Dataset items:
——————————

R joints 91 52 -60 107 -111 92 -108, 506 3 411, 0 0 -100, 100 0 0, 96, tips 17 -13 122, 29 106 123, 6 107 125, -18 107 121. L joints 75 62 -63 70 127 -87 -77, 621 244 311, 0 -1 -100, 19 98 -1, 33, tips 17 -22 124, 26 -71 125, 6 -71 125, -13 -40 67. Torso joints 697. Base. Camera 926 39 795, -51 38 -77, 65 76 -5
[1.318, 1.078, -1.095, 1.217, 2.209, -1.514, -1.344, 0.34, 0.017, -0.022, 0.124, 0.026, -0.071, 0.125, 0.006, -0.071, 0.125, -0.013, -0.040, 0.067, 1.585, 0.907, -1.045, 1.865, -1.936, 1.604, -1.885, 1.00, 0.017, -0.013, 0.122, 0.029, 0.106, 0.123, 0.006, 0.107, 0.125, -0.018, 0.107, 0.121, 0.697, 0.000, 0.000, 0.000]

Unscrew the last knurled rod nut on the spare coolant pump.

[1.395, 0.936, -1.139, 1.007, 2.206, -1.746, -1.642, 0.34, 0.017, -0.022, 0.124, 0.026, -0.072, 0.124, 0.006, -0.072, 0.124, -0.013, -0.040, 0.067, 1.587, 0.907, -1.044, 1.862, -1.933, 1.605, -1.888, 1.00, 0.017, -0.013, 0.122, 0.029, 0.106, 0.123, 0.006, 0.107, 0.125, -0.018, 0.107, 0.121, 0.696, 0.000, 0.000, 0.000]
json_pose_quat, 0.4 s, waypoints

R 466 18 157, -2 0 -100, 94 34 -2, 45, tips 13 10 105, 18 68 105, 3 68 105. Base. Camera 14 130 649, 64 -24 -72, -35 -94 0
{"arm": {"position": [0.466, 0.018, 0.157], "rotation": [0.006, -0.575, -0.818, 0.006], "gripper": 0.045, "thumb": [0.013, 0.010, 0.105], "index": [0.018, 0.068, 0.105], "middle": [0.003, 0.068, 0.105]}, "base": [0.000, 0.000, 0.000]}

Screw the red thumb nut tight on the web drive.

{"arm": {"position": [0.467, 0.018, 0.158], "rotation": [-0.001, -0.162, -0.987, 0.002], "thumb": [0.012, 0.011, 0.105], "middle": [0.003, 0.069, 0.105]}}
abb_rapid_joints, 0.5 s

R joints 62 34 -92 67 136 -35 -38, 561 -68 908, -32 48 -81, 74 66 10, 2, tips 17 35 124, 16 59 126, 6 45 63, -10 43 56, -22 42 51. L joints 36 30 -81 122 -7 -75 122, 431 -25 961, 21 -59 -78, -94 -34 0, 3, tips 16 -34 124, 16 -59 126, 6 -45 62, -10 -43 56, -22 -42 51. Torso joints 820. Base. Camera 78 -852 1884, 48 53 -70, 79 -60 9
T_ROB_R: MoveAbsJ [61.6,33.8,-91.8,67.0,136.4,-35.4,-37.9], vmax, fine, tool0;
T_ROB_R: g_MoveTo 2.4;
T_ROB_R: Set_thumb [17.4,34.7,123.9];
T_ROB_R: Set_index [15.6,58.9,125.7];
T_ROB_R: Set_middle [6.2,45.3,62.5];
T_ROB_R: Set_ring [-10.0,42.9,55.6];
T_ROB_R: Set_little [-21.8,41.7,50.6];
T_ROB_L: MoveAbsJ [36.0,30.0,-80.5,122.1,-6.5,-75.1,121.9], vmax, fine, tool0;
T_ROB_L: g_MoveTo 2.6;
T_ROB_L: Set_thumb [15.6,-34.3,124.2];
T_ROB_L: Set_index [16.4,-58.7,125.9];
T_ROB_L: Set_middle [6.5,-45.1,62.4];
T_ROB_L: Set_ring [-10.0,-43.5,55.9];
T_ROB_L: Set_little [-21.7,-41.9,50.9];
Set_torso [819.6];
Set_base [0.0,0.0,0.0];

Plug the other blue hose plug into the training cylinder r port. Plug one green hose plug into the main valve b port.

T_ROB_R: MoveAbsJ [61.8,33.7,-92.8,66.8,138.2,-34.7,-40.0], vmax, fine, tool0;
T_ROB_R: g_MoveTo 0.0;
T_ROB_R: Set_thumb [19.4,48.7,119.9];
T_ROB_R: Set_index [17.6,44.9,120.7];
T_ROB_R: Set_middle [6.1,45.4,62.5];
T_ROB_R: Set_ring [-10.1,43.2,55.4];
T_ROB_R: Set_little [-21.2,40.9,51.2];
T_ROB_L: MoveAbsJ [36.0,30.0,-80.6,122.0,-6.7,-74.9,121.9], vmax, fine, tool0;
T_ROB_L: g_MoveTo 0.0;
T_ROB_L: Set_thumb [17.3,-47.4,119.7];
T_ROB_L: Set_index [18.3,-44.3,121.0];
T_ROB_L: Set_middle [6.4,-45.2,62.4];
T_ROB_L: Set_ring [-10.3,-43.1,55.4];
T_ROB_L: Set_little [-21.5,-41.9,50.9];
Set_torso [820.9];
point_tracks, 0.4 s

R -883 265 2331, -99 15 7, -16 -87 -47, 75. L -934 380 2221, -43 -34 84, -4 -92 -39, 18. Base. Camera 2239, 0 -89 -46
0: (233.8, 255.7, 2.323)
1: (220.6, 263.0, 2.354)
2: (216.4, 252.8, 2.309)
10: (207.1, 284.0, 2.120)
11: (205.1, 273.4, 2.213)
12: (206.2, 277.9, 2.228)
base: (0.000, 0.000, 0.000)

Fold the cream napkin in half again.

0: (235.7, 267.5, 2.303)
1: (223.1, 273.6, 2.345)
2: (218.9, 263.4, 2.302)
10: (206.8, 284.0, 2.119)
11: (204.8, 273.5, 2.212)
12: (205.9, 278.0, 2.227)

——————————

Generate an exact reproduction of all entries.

R joints 91 52 -60 107 -111 92 -108, 506 3 411, 0 0 -100, 100 0 0, 96, tips 17 -13 122, 29 106 123, 6 107 125, -18 107 121. L joints 75 62 -63 70 127 -87 -77, 621 244 311, 0 -1 -100, 19 98 -1, 33, tips 17 -22 124, 26 -71 125, 6 -71 125, -13 -40 67. Torso joints 697. Base. Camera 926 39 795, -51 38 -77, 65 76 -5
[1.318, 1.078, -1.095, 1.217, 2.209, -1.514, -1.344, 0.34, 0.017, -0.022, 0.124, 0.026, -0.071, 0.125, 0.006, -0.071, 0.125, -0.013, -0.040, 0.067, 1.585, 0.907, -1.045, 1.865, -1.936, 1.604, -1.885, 1.00, 0.017, -0.013, 0.122, 0.029, 0.106, 0.123, 0.006, 0.107, 0.125, -0.018, 0.107, 0.121, 0.697, 0.000, 0.000, 0.000]

Unscrew the last knurled rod nut on the spare coolant pump.

[1.395, 0.936, -1.139, 1.007, 2.206, -1.746, -1.642, 0.34, 0.017, -0.022, 0.124, 0.026, -0.072, 0.124, 0.006, -0.072, 0.124, -0.013, -0.040, 0.067, 1.587, 0.907, -1.044, 1.862, -1.933, 1.605, -1.888, 1.00, 0.017, -0.013, 0.122, 0.029, 0.106, 0.123, 0.006, 0.107, 0.125, -0.018, 0.107, 0.121, 0.696, 0.000, 0.000, 0.000]
json_pose_quat, 0.4 s, waypoints

R 466 18 157, -2 0 -100, 94 34 -2, 45, tips 13 10 105, 18 68 105, 3 68 105. Base. Camera 14 130 649, 64 -24 -72, -35 -94 0
{"arm": {"position": [0.466, 0.018, 0.157], "rotation": [0.006, -0.575, -0.818, 0.006], "gripper": 0.045, "thumb": [0.013, 0.010, 0.105], "index": [0.018, 0.068, 0.105], "middle": [0.003, 0.068, 0.105]}, "base": [0.000, 0.000, 0.000]}

Screw the red thumb nut tight on the web drive.

{"arm": {"position": [0.467, 0.018, 0.158], "rotation": [-0.001, -0.162, -0.987, 0.002], "thumb": [0.012, 0.011, 0.105], "middle": [0.003, 0.069, 0.105]}}
abb_rapid_joints, 0.5 s

R joints 62 34 -92 67 136 -35 -38, 561 -68 908, -32 48 -81, 74 66 10, 2, tips 17 35 124, 16 59 126, 6 45 63, -10 43 56, -22 42 51. L joints 36 30 -81 122 -7 -75 122, 431 -25 961, 21 -59 -78, -94 -34 0, 3, tips 16 -34 124, 16 -59 126, 6 -45 62, -10 -43 56, -22 -42 51. Torso joints 820. Base. Camera 78 -852 1884, 48 53 -70, 79 -60 9
T_ROB_R: MoveAbsJ [61.6,33.8,-91.8,67.0,136.4,-35.4,-37.9], vmax, fine, tool0;
T_ROB_R: g_MoveTo 2.4;
T_ROB_R: Set_thumb [17.4,34.7,123.9];
T_ROB_R: Set_index [15.6,58.9,125.7];
T_ROB_R: Set_middle [6.2,45.3,62.5];
T_ROB_R: Set_ring [-10.0,42.9,55.6];
T_ROB_R: Set_little [-21.8,41.7,50.6];
T_ROB_L: MoveAbsJ [36.0,30.0,-80.5,122.1,-6.5,-75.1,121.9], vmax, fine, tool0;
T_ROB_L: g_MoveTo 2.6;
T_ROB_L: Set_thumb [15.6,-34.3,124.2];
T_ROB_L: Set_index [16.4,-58.7,125.9];
T_ROB_L: Set_middle [6.5,-45.1,62.4];
T_ROB_L: Set_ring [-10.0,-43.5,55.9];
T_ROB_L: Set_little [-21.7,-41.9,50.9];
Set_torso [819.6];
Set_base [0.0,0.0,0.0];

Plug the other blue hose plug into the training cylinder r port. Plug one green hose plug into the main valve b port.

T_ROB_R: MoveAbsJ [61.8,33.7,-92.8,66.8,138.2,-34.7,-40.0], vmax, fine, tool0;
T_ROB_R: g_MoveTo 0.0;
T_ROB_R: Set_thumb [19.4,48.7,119.9];
T_ROB_R: Set_index [17.6,44.9,120.7];
T_ROB_R: Set_middle [6.1,45.4,62.5];
T_ROB_R: Set_ring [-10.1,43.2,55.4];
T_ROB_R: Set_little [-21.2,40.9,51.2];
T_ROB_L: MoveAbsJ [36.0,30.0,-80.6,122.0,-6.7,-74.9,121.9], vmax, fine, tool0;
T_ROB_L: g_MoveTo 0.0;
T_ROB_L: Set_thumb [17.3,-47.4,119.7];
T_ROB_L: Set_index [18.3,-44.3,121.0];
T_ROB_L: Set_middle [6.4,-45.2,62.4];
T_ROB_L: Set_ring [-10.3,-43.1,55.4];
T_ROB_L: Set_little [-21.5,-41.9,50.9];
Set_torso [820.9];
point_tracks, 0.4 s

R -883 265 2331, -99 15 7, -16 -87 -47, 75. L -934 380 2221, -43 -34 84, -4 -92 -39, 18. Base. Camera 2239, 0 -89 -46
0: (233.8, 255.7, 2.323)
1: (220.6, 263.0, 2.354)
2: (216.4, 252.8, 2.309)
10: (207.1, 284.0, 2.120)
11: (205.1, 273.4, 2.213)
12: (206.2, 277.9, 2.228)
base: (0.000, 0.000, 0.000)

Fold the cream napkin in half again.

0: (235.7, 267.5, 2.303)
1: (223.1, 273.6, 2.345)
2: (218.9, 263.4, 2.302)
10: (206.8, 284.0, 2.119)
11: (204.8, 273.5, 2.212)
12: (205.9, 278.0, 2.227)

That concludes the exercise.